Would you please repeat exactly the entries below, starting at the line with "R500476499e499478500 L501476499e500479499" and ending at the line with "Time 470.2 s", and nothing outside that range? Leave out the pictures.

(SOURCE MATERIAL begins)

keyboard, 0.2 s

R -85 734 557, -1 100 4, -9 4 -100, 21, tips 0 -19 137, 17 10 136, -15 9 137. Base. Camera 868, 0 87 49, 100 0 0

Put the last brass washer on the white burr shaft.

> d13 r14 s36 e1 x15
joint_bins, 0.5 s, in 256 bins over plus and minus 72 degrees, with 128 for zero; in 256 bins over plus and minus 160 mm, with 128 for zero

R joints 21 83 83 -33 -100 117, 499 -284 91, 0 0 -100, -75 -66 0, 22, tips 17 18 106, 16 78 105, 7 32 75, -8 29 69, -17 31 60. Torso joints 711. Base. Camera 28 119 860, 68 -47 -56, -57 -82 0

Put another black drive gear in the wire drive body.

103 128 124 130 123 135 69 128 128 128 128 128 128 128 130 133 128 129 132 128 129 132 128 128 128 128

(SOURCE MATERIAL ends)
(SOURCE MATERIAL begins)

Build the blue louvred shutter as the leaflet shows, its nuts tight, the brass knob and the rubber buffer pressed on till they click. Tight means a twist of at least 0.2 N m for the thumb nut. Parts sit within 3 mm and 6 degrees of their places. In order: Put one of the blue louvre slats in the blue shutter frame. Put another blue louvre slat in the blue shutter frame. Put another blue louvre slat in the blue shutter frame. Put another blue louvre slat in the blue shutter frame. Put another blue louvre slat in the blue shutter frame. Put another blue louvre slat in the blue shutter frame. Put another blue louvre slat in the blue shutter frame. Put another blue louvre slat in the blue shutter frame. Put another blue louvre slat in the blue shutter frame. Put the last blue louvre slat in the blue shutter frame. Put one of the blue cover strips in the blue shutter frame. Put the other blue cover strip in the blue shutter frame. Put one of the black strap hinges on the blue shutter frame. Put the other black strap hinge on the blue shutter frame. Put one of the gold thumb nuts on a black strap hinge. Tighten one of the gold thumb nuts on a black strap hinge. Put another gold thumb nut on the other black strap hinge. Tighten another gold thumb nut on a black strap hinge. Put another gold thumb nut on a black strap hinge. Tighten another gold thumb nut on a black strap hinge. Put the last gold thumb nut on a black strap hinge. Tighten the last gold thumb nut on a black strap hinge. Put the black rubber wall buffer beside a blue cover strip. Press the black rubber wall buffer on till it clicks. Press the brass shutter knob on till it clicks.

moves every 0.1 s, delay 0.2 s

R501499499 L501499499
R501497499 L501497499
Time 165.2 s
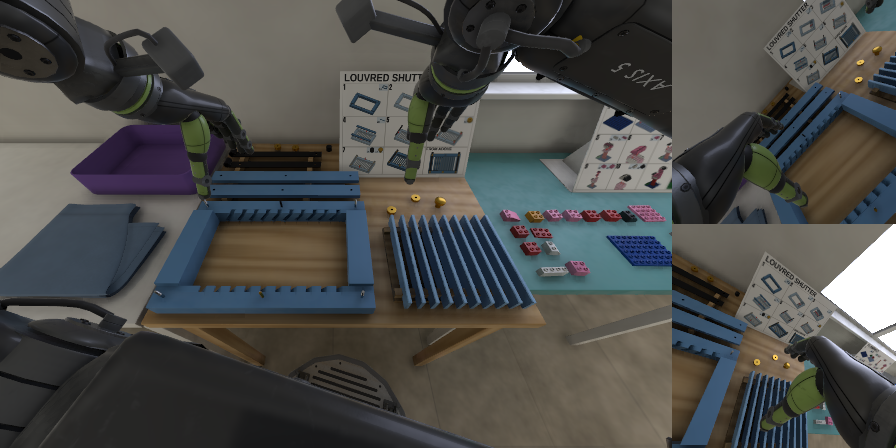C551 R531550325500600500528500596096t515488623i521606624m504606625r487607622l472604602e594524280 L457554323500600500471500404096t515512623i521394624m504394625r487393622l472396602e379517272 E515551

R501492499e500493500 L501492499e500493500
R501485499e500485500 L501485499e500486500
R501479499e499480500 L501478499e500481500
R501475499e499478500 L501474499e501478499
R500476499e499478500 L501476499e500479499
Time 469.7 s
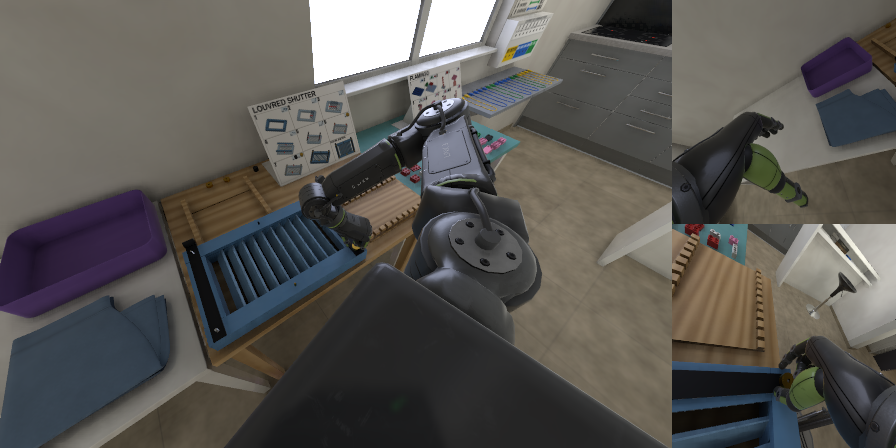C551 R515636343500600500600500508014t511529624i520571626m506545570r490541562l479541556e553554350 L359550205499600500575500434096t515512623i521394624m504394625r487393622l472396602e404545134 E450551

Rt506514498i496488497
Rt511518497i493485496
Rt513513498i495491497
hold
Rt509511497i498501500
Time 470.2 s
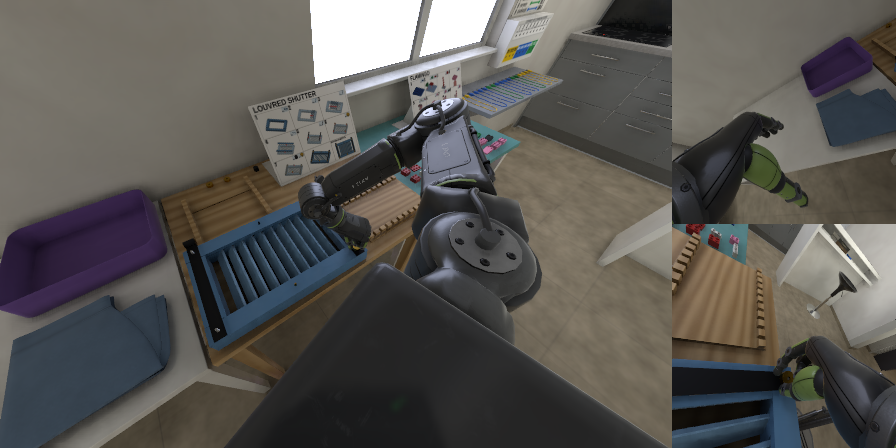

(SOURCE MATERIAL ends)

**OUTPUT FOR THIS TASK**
R500476499e499478500 L501476499e500479499
Time 469.7 s
C551 R515636343500600500600500508014t511529624i520571626m506545570r490541562l479541556e553554350 L359550205499600500575500434096t515512623i521394624m504394625r487393622l472396602e404545134 E450551

Rt506514498i496488497
Rt511518497i493485496
Rt513513498i495491497
hold
Rt509511497i498501500
Time 470.2 s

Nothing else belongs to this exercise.